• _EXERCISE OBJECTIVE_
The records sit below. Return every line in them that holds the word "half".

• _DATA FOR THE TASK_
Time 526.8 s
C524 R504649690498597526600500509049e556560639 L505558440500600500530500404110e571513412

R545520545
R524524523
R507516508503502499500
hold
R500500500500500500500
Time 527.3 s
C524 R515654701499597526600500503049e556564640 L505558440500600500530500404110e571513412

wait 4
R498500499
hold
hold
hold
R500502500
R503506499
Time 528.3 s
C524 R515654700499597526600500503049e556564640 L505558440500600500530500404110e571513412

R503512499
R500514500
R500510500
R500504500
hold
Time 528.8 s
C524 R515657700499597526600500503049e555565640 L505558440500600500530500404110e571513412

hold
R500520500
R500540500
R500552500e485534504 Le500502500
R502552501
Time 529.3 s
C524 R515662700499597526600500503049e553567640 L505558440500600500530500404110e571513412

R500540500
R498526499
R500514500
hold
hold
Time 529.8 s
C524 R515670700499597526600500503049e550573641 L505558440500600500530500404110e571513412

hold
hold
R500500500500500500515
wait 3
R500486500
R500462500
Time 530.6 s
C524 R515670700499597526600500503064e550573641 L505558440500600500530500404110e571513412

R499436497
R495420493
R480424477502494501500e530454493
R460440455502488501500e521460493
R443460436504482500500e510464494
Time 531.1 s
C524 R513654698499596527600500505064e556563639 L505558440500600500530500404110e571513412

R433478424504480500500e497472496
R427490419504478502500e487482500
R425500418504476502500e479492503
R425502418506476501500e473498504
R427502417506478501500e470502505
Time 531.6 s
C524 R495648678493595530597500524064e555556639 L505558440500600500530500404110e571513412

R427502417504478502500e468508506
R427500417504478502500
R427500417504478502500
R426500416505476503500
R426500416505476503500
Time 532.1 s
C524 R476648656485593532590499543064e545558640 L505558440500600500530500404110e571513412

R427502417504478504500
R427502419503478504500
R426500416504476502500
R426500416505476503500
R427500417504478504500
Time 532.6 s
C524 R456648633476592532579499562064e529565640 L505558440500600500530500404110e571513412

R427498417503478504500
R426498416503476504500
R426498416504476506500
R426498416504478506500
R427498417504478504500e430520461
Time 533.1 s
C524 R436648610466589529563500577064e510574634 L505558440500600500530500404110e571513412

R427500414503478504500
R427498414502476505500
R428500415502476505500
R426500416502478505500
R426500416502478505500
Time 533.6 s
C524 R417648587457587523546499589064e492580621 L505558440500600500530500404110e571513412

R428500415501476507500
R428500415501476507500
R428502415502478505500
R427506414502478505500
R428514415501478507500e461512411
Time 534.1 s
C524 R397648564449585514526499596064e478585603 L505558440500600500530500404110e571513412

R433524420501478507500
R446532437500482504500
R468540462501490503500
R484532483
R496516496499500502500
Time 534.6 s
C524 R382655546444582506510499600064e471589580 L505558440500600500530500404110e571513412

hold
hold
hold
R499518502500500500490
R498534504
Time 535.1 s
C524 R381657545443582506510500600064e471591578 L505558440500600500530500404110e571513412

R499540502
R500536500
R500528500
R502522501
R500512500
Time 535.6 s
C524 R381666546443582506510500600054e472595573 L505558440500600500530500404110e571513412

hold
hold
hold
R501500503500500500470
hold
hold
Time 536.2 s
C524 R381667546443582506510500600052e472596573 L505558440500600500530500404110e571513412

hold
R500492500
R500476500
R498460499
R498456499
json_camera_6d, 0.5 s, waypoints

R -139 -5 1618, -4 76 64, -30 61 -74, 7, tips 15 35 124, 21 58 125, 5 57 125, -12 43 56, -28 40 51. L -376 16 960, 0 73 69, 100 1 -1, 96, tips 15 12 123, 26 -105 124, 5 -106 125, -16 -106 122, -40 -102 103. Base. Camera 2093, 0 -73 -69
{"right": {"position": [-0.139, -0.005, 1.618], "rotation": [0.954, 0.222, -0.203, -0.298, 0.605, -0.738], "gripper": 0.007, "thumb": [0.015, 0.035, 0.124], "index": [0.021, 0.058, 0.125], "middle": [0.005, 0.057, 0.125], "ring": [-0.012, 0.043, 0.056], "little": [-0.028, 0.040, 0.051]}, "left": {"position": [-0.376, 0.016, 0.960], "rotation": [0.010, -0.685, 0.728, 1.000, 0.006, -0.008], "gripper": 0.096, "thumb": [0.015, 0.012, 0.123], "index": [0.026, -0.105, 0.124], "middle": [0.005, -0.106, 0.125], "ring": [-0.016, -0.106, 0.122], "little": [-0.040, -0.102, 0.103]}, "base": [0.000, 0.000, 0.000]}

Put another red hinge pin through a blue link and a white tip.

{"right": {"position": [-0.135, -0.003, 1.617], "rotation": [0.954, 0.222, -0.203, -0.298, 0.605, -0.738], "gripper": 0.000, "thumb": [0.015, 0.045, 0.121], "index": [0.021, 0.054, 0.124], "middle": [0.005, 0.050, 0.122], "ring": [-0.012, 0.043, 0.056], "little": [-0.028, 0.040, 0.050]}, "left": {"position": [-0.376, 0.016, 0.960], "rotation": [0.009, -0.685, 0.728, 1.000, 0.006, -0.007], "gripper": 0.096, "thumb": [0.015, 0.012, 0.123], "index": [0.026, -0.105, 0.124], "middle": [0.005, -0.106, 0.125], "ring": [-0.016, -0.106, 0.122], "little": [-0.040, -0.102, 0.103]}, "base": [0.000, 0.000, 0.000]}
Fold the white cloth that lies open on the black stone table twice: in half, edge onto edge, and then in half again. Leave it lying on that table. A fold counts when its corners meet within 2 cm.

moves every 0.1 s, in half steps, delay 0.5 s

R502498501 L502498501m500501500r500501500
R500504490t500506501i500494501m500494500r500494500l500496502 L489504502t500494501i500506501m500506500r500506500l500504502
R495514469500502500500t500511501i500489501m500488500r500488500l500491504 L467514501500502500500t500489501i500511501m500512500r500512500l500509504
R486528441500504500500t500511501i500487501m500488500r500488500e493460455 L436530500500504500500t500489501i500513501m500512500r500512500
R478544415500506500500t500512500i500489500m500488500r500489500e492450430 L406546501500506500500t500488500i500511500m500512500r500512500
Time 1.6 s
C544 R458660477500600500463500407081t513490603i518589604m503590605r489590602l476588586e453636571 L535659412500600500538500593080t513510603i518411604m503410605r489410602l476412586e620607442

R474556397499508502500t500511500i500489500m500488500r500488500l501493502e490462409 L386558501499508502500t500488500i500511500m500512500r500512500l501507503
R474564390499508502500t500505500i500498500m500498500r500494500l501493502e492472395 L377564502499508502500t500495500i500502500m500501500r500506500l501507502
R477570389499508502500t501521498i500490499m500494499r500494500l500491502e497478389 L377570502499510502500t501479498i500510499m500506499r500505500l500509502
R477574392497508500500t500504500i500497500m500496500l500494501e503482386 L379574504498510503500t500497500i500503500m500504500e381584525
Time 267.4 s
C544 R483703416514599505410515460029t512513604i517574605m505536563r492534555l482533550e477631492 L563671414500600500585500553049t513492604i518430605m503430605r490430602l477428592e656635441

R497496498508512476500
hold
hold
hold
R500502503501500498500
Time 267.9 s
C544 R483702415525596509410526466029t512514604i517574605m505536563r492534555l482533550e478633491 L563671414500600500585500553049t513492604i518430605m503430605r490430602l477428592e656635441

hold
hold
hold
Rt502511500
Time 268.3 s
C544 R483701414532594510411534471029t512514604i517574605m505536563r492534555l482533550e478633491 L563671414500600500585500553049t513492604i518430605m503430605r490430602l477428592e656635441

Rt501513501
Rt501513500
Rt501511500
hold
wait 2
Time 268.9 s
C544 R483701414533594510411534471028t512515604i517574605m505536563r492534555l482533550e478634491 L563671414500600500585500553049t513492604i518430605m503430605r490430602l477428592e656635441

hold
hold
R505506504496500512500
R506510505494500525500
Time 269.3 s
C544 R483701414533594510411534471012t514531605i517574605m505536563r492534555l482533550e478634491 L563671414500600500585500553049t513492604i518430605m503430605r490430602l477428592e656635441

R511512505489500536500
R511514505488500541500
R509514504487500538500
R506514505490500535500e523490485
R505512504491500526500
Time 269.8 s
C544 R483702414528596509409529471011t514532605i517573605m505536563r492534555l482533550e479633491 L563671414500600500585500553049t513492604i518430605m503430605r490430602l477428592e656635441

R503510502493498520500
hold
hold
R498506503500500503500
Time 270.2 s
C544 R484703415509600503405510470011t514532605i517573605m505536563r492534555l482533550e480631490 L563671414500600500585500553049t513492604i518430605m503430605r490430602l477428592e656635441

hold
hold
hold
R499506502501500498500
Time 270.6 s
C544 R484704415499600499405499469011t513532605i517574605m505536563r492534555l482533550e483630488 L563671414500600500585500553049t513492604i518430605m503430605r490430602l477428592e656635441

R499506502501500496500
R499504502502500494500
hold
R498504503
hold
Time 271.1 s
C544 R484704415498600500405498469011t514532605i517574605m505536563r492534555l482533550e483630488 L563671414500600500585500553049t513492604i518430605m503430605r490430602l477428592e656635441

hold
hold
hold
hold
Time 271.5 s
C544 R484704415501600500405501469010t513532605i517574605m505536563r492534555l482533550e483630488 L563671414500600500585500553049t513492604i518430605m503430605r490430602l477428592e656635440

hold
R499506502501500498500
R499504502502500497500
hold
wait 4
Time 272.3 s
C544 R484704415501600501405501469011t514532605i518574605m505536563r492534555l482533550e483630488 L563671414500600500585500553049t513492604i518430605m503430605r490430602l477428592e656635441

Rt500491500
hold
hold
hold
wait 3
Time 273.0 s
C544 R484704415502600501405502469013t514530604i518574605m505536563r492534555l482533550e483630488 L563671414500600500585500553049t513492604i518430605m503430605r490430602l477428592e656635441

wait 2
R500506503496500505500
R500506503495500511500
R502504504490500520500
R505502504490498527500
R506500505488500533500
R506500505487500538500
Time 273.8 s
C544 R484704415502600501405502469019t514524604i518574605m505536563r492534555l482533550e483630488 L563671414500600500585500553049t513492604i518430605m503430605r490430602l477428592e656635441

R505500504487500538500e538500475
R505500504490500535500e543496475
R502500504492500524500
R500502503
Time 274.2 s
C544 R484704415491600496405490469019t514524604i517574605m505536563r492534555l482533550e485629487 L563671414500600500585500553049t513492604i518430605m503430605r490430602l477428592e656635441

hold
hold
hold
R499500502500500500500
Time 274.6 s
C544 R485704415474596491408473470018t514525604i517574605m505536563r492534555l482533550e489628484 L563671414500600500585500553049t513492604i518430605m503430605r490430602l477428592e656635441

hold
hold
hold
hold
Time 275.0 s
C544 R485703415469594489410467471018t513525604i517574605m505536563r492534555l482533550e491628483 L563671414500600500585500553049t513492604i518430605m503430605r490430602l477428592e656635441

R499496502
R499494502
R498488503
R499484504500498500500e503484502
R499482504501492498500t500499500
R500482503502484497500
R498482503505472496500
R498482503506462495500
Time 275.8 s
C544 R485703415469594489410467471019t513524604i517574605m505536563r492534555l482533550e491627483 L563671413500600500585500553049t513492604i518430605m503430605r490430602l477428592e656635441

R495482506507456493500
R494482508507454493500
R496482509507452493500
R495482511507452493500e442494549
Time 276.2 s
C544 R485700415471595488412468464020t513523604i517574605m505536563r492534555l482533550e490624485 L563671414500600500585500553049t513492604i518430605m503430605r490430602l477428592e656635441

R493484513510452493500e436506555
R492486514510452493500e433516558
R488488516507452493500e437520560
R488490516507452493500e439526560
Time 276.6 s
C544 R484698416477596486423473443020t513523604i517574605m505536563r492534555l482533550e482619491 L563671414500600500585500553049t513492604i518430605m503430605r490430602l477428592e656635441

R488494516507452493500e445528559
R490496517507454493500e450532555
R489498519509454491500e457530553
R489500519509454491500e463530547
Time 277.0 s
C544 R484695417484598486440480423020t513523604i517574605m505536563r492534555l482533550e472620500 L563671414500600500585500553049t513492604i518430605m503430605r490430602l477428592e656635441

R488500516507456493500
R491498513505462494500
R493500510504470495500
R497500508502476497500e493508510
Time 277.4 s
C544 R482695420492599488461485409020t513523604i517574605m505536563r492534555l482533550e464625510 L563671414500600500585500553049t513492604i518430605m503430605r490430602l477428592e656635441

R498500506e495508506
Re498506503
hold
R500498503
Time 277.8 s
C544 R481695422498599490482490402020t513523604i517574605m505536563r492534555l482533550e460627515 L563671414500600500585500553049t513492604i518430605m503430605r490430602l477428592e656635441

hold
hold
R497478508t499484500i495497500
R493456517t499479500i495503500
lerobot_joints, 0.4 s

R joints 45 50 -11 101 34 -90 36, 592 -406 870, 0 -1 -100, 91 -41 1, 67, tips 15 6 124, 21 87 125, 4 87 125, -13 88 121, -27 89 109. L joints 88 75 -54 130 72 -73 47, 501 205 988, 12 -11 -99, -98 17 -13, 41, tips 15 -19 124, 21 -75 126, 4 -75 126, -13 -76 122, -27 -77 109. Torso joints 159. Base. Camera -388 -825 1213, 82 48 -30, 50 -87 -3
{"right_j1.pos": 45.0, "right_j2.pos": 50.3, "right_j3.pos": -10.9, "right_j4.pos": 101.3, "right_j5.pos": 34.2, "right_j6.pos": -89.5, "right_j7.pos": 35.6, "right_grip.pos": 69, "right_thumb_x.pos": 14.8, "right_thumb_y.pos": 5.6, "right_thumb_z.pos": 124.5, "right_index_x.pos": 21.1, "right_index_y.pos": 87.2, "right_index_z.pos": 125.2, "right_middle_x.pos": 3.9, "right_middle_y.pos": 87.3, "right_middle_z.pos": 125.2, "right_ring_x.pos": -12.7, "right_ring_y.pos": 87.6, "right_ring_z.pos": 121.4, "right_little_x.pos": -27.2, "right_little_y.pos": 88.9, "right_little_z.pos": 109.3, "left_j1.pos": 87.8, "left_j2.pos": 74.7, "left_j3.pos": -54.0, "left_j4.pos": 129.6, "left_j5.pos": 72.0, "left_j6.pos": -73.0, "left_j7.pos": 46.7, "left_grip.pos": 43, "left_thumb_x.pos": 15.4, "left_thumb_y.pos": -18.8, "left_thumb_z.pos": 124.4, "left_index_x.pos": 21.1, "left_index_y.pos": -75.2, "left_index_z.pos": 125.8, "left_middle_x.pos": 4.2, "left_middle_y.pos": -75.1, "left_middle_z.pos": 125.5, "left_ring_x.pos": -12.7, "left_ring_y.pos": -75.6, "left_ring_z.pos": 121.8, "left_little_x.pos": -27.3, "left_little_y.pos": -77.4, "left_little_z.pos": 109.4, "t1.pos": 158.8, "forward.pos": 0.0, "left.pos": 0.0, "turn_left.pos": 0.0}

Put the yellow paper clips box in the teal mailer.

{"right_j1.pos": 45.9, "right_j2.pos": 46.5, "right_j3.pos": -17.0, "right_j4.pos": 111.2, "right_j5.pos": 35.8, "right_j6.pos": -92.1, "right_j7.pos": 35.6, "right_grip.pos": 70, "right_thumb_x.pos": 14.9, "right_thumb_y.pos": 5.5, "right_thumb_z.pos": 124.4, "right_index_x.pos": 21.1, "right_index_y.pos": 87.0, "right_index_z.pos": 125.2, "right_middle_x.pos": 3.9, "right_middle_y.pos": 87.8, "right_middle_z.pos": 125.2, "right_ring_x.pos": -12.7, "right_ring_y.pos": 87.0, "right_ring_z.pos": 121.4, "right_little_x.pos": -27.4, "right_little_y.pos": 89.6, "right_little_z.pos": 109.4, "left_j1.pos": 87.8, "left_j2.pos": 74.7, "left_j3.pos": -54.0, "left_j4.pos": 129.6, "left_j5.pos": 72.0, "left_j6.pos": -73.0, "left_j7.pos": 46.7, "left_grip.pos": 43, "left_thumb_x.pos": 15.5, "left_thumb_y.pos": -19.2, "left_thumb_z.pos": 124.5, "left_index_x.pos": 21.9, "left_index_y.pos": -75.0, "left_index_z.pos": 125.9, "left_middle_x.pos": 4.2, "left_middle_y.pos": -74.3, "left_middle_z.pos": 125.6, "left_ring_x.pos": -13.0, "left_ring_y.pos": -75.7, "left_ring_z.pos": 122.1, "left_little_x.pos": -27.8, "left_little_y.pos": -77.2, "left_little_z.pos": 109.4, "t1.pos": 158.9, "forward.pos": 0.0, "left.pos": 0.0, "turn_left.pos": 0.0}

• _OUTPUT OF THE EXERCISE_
Fold the white cloth that lies open on the black stone table twice: in half, edge onto edge, and then in half again. Leave it lying on that table. A fold counts when its corners meet within 2 cm.
moves every 0.1 s, in half steps, delay 0.5 s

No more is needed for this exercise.